Uma das principais bandeiras de campanha do presidente Jair Bolsonaro, a redução dos incentivos fiscais e tributários a empresas entrou definitivamente na lista de prioridades da pauta econômica dos últimos dias. Na quarta-feira (9), em mais um episódio de vaivém de declarações desencontradas do time governista, o ministro da Economia, Paulo Guedes, deu sinais de que convenceu seu chefe de que não há mais espaço para expansão dos gastos com auxílio emergencial e de ajuda a empresas na atual conjuntura do País. O rombo fiscal nacional já cutuca juros e inflação. Em uma videoconferência com empresários e investidores internacionais, o 2020 Asia Summit, do Milken Institute, Guedes afirmou que o Brasil vai enviar um sinal de compromisso com o ajuste fiscal neste fim de ano com o corte das benesses do poder público para segmentos da sociedade.

“Depois de termos reduzido os gastos previdenciários, gastos com juros da dívida pública, com a folha de pagamento dos funcionários públicos, estamos enviando também um forte sinal de redução de subsídios”, afirmou o ministro, com um raro semblante de vitória sobre as questões políticas.

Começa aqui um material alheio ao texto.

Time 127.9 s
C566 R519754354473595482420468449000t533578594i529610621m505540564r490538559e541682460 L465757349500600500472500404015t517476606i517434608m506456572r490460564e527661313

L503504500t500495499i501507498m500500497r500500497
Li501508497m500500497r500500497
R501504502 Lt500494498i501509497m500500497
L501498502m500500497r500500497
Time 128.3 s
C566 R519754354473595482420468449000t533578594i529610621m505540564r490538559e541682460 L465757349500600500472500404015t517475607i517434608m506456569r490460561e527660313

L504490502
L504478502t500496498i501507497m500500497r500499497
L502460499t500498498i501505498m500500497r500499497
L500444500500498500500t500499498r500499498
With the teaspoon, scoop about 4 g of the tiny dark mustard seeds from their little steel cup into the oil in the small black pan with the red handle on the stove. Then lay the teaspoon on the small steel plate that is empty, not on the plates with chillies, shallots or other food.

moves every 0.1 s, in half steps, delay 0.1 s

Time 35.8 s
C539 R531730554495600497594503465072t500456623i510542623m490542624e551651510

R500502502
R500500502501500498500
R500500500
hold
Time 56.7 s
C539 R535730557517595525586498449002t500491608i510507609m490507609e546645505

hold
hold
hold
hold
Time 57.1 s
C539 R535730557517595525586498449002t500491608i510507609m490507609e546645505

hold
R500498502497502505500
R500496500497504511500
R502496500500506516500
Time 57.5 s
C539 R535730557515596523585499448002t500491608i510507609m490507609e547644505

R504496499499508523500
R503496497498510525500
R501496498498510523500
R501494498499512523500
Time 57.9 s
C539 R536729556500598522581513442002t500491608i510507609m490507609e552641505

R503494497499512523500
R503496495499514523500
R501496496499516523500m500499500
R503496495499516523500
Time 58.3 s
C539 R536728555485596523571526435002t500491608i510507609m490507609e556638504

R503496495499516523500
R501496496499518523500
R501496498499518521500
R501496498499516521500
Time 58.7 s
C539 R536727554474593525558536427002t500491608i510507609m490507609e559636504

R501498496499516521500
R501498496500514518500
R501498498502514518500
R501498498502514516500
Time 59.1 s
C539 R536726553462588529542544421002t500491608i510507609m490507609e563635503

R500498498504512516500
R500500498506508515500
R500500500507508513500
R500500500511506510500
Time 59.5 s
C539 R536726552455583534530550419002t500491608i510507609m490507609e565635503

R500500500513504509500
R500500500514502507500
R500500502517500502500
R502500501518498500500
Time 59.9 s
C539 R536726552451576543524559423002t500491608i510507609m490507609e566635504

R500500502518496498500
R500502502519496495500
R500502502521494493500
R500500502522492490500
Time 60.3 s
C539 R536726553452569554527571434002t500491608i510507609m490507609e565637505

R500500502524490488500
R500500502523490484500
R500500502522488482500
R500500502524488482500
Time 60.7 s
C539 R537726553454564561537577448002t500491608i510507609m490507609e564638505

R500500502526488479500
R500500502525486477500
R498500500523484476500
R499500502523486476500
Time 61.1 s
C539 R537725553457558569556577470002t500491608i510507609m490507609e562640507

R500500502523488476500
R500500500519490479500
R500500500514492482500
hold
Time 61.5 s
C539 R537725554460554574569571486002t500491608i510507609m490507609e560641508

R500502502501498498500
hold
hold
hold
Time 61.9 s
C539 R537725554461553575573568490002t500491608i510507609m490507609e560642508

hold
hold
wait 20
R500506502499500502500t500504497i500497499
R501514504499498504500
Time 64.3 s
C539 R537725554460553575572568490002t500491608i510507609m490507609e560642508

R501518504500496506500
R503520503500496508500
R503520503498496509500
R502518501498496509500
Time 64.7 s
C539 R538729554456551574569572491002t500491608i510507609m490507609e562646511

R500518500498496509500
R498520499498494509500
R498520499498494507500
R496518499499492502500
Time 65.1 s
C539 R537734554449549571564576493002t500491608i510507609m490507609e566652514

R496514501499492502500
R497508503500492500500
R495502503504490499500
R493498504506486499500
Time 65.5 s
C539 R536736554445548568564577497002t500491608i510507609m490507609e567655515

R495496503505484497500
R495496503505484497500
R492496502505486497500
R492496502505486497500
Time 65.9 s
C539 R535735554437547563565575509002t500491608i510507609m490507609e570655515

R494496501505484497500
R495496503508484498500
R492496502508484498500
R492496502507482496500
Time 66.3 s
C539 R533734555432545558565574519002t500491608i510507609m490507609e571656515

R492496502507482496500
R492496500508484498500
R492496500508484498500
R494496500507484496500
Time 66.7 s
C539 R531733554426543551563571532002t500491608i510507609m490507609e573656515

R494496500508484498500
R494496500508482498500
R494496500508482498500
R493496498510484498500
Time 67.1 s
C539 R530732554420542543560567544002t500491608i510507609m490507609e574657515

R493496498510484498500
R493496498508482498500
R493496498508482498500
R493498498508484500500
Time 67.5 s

No ano passado, o governo concedeu R$ 348,3 bilhões em subsídios, cifra que corresponde a quase 5% do Produto Interno Bruto (PIB). Embora não tenha detalhado como será a redução deles, fontes próximas a Guedes e congressistas a par das negociações afirmam que a proposta a ser apresentada prevê a retirada gradativa, dentro de um período de cinco anos, de mais da metade do que hoje o governo abre mão em impostos. Com isso, a ideia é diminuir dos atuais 4,8% para em torno de 2% do PIB o custo para o governo com a renúncia de receitas e gastos com subvenções e programas de crédito. O plano de redução dessa dinheirama do setor público para o privado poderá gerar uma economia para o governo já no próximo ano de aproximadamente R$ 30 bilhões.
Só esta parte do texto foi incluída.